If you try all this again, I would use space-optimised snapshot and it doesn't work, then send all the commands you are running (in order you run them) including associating volumes, stopping and starting replication, snapshot commands and mount of snapshot.
Mike
11-29-2012 09:34 PM
Thanks for all Participants specially Mike for kind words on this Post
All volumes are started which are associated with the Volumes in vxprint command.
an example to start disabled volume
(vxvol -g DG start VolumeName OR vxvol -g DG startall )
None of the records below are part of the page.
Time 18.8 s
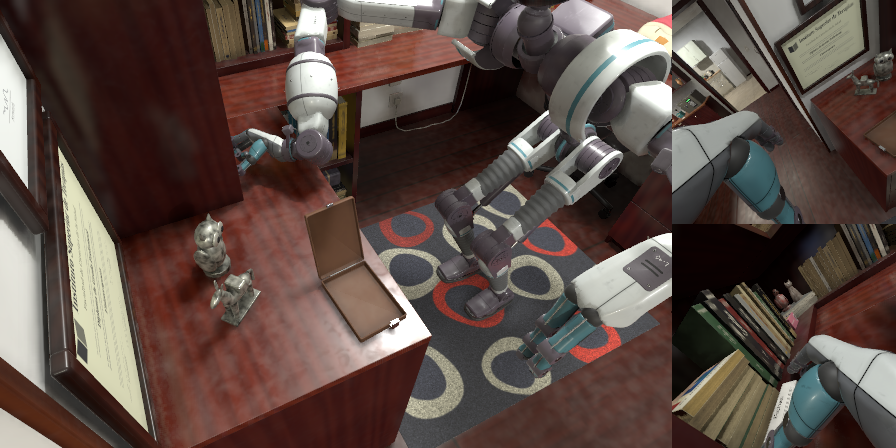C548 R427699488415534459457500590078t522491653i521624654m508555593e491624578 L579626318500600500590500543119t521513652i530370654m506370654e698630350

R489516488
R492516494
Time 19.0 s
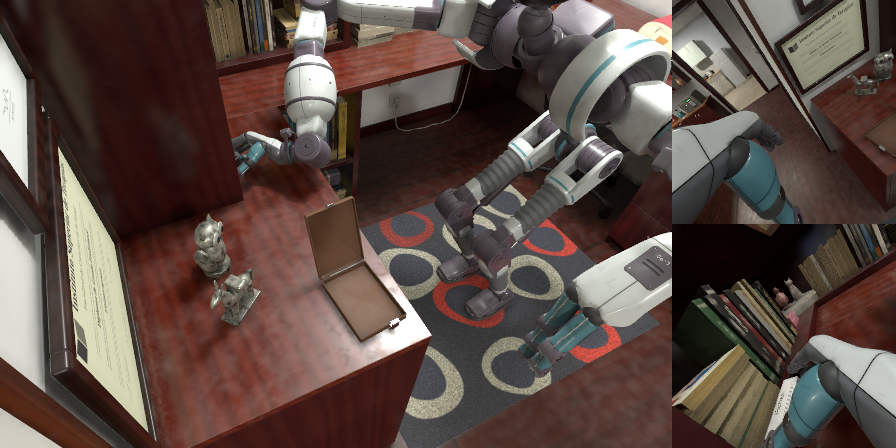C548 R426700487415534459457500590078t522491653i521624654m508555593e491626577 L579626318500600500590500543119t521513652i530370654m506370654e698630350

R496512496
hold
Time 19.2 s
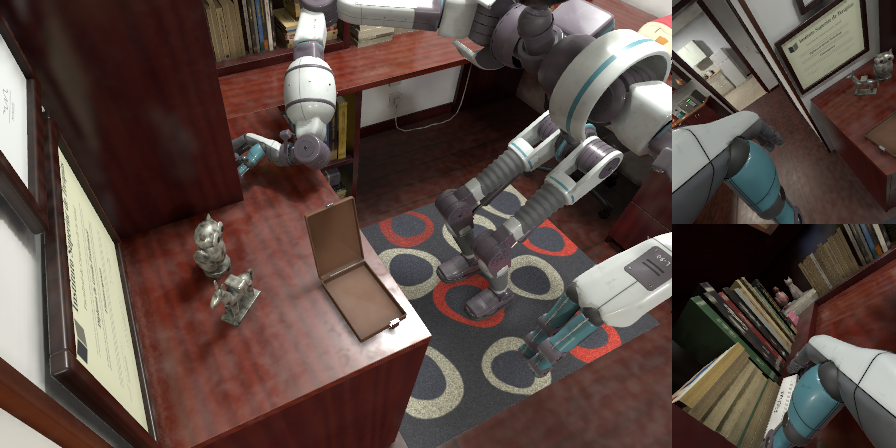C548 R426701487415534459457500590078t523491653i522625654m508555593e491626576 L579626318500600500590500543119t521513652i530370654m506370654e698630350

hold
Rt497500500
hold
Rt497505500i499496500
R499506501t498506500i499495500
Start and Stop Replication Example
(vradmin -g DG -a startrep RVGname and vradmin -g DG -f stoprep RVGname)
===================
Even At Primary Site where Application was not LIVE, I created new volumes/FileSystem which are able to mount if they are diassociated from RVG but when I Associated the Volumes with RVG I am not able to Mount even the Replication is Stopped. Now at this point if the fresh/formated with new filesystem is not able to mount under RVG how can I aspect that this volume snapshot can also be mount even it mount suppose what is my benefit as the Real Volume is not able to mount, in this situation what happen while switchover/failover means how can the volume be mounted. I am so depressed with Support at this time.
Now my Final PLAN
- Finally I broken the GCO which made both clusters(Primary Site and DR Site) isolated, and remove the LINKS between ServiceGroups(Application and Replication ServiceGroups). Application was still running on DR Site
- Then created a New ServiceGroup, DiskGroup,New Volumes with new name only for Application and just ran the createpri command on the Primary Site.
After doing all this I copied my Aplication from DR Site to Primary Site today morning and UP the Application from Primary Site.
Plan for today
Phase-I
Now at DR Site I will create New ServiceGroup, DiskGroup and New volumes with the same name and size(as on Primary Site we newly created).
Phase-II
Will execute the addsec command from Primary Site which will start the Replication between Primary and DR Site.
Phase-III
We need to create the RVG Resource at Replication ServiceGroup.
1.) At PrimarySite we Remove the DiskGroup Resource from Application ServiceGroup and Create the DIskGroup Resource under Replication ServiceGroup (Can we do that without any DownTime as when we remove the Diskgroup Resource from Application ServiceGroup, this may DEPORT the DiskGroup at PrimarySite ?, may cause Application Down)...How can we move the Diskgroup from Application ServiceGroup to Replication ServiceGroup seamlessly without any impact on LIVE Application
2.) Create RVG Resource at Replication ServiceGroup(at PrimarySite)
3.) Create RVG-Primary Resource at Application ServiceGroup(at PrimarySite).
4.) Create an Online-LocalHard Link between Application and Replication ServiceGroup(Will Select the ApplicationServiceGroup and then Select the Replication ServiceGroup). (at PrimarySite)
The above four Activities we also need to perform at DR Site which I dont think is really tension but the point which I am concern about is Point # 1 (Actually these four steps put the Replication under Veritas Cluster Control)
5.) Add the Remote Cluster
6.) Create the Application ServiceGroup a Global ServiceGroup.
If any concern on above Activity under Plan for Today please share the comments ? For this I need urgent and quick response as I have lost all Symantec creditability at my Client Site as the Severity-1 Case took a week for even not been able to complete. I would really appreciate if I can get proper resolution for this please.